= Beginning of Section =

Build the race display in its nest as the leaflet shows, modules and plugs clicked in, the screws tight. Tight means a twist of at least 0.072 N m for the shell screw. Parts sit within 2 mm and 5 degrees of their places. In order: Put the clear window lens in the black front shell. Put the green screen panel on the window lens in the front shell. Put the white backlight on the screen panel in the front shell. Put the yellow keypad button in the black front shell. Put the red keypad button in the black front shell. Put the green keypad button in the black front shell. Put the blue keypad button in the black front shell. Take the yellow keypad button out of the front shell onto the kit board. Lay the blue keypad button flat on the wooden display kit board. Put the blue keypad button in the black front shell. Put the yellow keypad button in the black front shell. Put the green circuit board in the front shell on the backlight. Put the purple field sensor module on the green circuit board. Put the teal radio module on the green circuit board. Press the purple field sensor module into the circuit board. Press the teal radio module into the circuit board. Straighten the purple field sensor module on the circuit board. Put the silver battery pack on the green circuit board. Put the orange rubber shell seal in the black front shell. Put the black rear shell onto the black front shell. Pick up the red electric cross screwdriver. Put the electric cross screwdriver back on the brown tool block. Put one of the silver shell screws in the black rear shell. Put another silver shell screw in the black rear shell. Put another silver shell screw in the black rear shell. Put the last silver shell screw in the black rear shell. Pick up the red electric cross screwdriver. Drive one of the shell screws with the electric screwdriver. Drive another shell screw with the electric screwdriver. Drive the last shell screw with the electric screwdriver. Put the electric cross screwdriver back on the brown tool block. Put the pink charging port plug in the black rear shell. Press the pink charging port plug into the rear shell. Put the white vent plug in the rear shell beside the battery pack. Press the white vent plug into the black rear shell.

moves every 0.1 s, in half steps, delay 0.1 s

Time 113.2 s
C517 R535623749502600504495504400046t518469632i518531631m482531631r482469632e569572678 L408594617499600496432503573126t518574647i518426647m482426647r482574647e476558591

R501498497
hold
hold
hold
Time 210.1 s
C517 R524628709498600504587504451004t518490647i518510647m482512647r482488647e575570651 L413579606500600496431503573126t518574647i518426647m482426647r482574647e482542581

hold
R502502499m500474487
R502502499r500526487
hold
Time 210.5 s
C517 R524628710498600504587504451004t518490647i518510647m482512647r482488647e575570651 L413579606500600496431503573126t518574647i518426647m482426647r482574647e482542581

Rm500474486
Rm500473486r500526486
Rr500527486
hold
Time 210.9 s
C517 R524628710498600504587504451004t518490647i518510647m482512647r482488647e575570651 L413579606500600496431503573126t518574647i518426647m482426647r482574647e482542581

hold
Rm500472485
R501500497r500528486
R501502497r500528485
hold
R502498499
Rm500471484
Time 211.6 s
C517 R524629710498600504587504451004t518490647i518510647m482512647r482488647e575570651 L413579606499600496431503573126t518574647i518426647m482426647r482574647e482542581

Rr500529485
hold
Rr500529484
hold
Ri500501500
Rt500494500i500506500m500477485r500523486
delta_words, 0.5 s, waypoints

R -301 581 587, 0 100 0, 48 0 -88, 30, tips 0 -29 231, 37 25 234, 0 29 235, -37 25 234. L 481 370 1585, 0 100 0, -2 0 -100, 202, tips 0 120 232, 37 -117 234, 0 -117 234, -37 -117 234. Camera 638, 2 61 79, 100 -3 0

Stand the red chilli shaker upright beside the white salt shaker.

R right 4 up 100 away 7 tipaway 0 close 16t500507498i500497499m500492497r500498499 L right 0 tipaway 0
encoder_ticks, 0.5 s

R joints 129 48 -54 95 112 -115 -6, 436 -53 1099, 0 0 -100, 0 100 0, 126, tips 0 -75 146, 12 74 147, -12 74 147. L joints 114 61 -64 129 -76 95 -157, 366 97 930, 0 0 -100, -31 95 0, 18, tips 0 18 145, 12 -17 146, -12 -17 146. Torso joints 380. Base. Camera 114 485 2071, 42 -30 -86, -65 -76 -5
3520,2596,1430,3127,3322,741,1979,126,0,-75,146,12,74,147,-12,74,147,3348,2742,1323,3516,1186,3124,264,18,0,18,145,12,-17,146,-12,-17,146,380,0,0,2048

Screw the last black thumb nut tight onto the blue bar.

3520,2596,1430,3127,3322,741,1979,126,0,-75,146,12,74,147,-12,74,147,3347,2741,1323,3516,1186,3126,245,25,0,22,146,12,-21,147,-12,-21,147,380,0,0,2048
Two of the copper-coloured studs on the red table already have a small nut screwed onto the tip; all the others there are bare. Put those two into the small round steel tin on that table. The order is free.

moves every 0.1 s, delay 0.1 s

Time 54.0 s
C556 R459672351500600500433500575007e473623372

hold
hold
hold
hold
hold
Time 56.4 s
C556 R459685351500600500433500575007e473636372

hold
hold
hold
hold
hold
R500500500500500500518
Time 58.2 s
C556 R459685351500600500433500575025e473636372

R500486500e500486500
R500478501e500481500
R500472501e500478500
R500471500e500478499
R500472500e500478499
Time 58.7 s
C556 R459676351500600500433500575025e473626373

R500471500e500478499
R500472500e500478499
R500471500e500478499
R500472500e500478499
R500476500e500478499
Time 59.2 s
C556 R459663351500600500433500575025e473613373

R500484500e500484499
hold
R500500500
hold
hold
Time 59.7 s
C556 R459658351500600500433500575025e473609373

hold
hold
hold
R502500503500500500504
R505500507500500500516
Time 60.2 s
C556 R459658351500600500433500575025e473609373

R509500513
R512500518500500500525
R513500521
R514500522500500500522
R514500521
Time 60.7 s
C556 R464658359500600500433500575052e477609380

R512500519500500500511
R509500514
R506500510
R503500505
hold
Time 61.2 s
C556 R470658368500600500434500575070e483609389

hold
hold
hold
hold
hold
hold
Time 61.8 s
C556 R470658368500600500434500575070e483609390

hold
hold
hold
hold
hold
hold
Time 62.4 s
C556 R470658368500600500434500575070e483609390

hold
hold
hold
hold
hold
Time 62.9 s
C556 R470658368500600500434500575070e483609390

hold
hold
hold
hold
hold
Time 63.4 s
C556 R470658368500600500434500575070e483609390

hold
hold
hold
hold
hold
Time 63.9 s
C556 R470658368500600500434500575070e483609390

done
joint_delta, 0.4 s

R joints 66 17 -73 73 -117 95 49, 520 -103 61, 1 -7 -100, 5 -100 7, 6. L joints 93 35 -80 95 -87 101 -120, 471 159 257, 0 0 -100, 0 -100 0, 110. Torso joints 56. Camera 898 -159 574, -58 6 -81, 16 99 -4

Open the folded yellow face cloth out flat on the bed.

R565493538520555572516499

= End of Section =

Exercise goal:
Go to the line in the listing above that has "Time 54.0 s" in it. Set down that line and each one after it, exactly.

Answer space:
Time 54.0 s
C556 R459672351500600500433500575007e473623372

hold
hold
hold
hold
hold
Time 56.4 s
C556 R459685351500600500433500575007e473636372

hold
hold
hold
hold
hold
R500500500500500500518
Time 58.2 s
C556 R459685351500600500433500575025e473636372

R500486500e500486500
R500478501e500481500
R500472501e500478500
R500471500e500478499
R500472500e500478499
Time 58.7 s
C556 R459676351500600500433500575025e473626373

R500471500e500478499
R500472500e500478499
R500471500e500478499
R500472500e500478499
R500476500e500478499
Time 59.2 s
C556 R459663351500600500433500575025e473613373

R500484500e500484499
hold
R500500500
hold
hold
Time 59.7 s
C556 R459658351500600500433500575025e473609373

hold
hold
hold
R502500503500500500504
R505500507500500500516
Time 60.2 s
C556 R459658351500600500433500575025e473609373

R509500513
R512500518500500500525
R513500521
R514500522500500500522
R514500521
Time 60.7 s
C556 R464658359500600500433500575052e477609380

R512500519500500500511
R509500514
R506500510
R503500505
hold
Time 61.2 s
C556 R470658368500600500434500575070e483609389

hold
hold
hold
hold
hold
hold
Time 61.8 s
C556 R470658368500600500434500575070e483609390

hold
hold
hold
hold
hold
hold
Time 62.4 s
C556 R470658368500600500434500575070e483609390

hold
hold
hold
hold
hold
Time 62.9 s
C556 R470658368500600500434500575070e483609390

hold
hold
hold
hold
hold
Time 63.4 s
C556 R470658368500600500434500575070e483609390

hold
hold
hold
hold
hold
Time 63.9 s
C556 R470658368500600500434500575070e483609390

done
joint_delta, 0.4 s

R joints 66 17 -73 73 -117 95 49, 520 -103 61, 1 -7 -100, 5 -100 7, 6. L joints 93 35 -80 95 -87 101 -120, 471 159 257, 0 0 -100, 0 -100 0, 110. Torso joints 56. Camera 898 -159 574, -58 6 -81, 16 99 -4

Open the folded yellow face cloth out flat on the bed.

R565493538520555572516499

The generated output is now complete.